Estimated reading time: 9 minutes

Table of Contents

The Backstory: Three Names in One Week

To understand the hype, you need to understand the chaos. OpenClaw was created in late 2025 by Peter Steinberger, an Austrian developer who previously sold his company PSPDFKit for around $100 million. He built it to manage his own digital life. Then it went viral.

Clawdbot: The original name. It hit 103,000 GitHub stars in six days, the fastest growth in the platform’s history.

Moltbot: Anthropic (the company behind Claude AI) sent a trademark request because “Clawdbot” sounds too similar to “Claude”. The project “molted” its old shell and became Moltbot. But during the social media handle swap, scammers grabbed the old @clawdbot Twitter account and used it to launch a fake cryptocurrency. It rocketed to $16 million before crashing when Steinberger confirmed he had nothing to do with it.

OpenClaw: The current name. This time, trademark searches were done properly, domains were secured, and migration code was written before the announcement.

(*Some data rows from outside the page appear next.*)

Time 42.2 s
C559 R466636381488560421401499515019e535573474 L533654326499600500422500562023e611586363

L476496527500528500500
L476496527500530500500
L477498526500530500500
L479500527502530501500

The key difference from ChatGPT: ChatGPT and other chatbots just talk. They suggest things, explain things, and write things. OpenClaw actually does things. It can reach into your computer, browse the web, send messages, book appointments, and run scripts. It is not a chatbot. It is an Action Agent.

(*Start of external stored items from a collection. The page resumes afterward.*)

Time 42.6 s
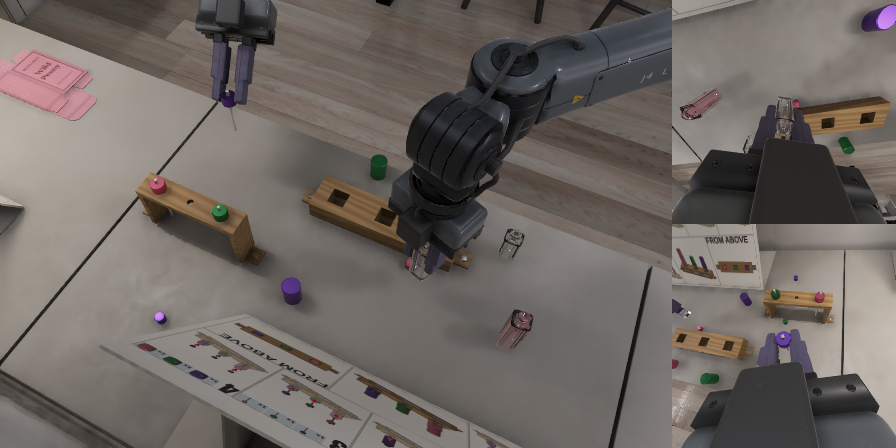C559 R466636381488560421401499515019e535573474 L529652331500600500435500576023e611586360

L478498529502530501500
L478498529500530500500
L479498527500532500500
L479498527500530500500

What Can It Actually Do? Real Use Cases

Think of it as an assistant who never sleeps, knows every brand guideline, and can access your files. Here are real examples from actual users:

  • Customer Service Automation: Set the bot to monitor your Slack or email for specific mentions. It can automatically pull a customer’s history from your CRM, draft a response, and wait for your approval before sending.
  • SEO Monitoring: Give it access to your Google Search Console data. It can identify declining keywords, research the current top-ranking pages, suggest improvements to your meta-descriptions, and save them in a spreadsheet for you to review.
  • Social Listening: It can monitor a Discord, Telegram, or Slack channel around the clock, summarising the mood of the community and alerting you if a PR crisis or viral opportunity appears.
  • Competitor Price Tracking: Configure it to check competitor websites daily, extract pricing data, and alert you when prices change.
  • Meal Planning: One user configured OpenClaw to build a weekly meal planning system in Notion, saving his family an hour per week.
  • Car Price Negotiation: Another user had it contact car dealerships and negotiate prices on his behalf.
  • Voice Note Transcription: Someone transcribed over 1,000 WhatsApp voice notes and created a searchable database.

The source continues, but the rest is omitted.